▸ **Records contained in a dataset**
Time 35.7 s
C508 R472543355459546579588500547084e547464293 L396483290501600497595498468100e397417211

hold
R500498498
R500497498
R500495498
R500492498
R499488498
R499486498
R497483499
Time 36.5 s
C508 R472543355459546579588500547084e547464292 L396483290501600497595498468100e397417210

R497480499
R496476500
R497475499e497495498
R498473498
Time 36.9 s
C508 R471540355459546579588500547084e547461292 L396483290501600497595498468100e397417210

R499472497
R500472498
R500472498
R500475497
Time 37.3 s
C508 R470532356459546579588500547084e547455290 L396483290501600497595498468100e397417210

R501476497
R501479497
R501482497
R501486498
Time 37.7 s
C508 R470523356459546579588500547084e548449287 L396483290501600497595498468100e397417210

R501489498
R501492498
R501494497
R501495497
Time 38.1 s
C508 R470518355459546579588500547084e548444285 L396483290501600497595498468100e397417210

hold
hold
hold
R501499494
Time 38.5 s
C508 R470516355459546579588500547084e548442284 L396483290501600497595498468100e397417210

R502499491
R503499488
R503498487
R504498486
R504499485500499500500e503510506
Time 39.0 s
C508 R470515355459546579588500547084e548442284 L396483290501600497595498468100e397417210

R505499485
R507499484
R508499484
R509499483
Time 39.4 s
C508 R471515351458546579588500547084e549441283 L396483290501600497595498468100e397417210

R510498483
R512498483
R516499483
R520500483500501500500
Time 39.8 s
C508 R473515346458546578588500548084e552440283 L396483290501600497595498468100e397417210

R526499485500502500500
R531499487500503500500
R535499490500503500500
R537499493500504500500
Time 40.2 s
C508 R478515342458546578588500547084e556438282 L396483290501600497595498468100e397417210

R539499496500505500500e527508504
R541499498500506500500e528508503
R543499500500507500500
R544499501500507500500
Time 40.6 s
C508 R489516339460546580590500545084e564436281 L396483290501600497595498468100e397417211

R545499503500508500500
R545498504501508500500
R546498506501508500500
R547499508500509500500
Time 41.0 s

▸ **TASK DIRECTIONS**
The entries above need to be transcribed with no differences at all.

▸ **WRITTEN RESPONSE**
Time 35.7 s
C508 R472543355459546579588500547084e547464293 L396483290501600497595498468100e397417211

hold
R500498498
R500497498
R500495498
R500492498
R499488498
R499486498
R497483499
Time 36.5 s
C508 R472543355459546579588500547084e547464292 L396483290501600497595498468100e397417210

R497480499
R496476500
R497475499e497495498
R498473498
Time 36.9 s
C508 R471540355459546579588500547084e547461292 L396483290501600497595498468100e397417210

R499472497
R500472498
R500472498
R500475497
Time 37.3 s
C508 R470532356459546579588500547084e547455290 L396483290501600497595498468100e397417210

R501476497
R501479497
R501482497
R501486498
Time 37.7 s
C508 R470523356459546579588500547084e548449287 L396483290501600497595498468100e397417210

R501489498
R501492498
R501494497
R501495497
Time 38.1 s
C508 R470518355459546579588500547084e548444285 L396483290501600497595498468100e397417210

hold
hold
hold
R501499494
Time 38.5 s
C508 R470516355459546579588500547084e548442284 L396483290501600497595498468100e397417210

R502499491
R503499488
R503498487
R504498486
R504499485500499500500e503510506
Time 39.0 s
C508 R470515355459546579588500547084e548442284 L396483290501600497595498468100e397417210

R505499485
R507499484
R508499484
R509499483
Time 39.4 s
C508 R471515351458546579588500547084e549441283 L396483290501600497595498468100e397417210

R510498483
R512498483
R516499483
R520500483500501500500
Time 39.8 s
C508 R473515346458546578588500548084e552440283 L396483290501600497595498468100e397417210

R526499485500502500500
R531499487500503500500
R535499490500503500500
R537499493500504500500
Time 40.2 s
C508 R478515342458546578588500547084e556438282 L396483290501600497595498468100e397417210

R539499496500505500500e527508504
R541499498500506500500e528508503
R543499500500507500500
R544499501500507500500
Time 40.6 s
C508 R489516339460546580590500545084e564436281 L396483290501600497595498468100e397417211

R545499503500508500500
R545498504501508500500
R546498506501508500500
R547499508500509500500
Time 41.0 s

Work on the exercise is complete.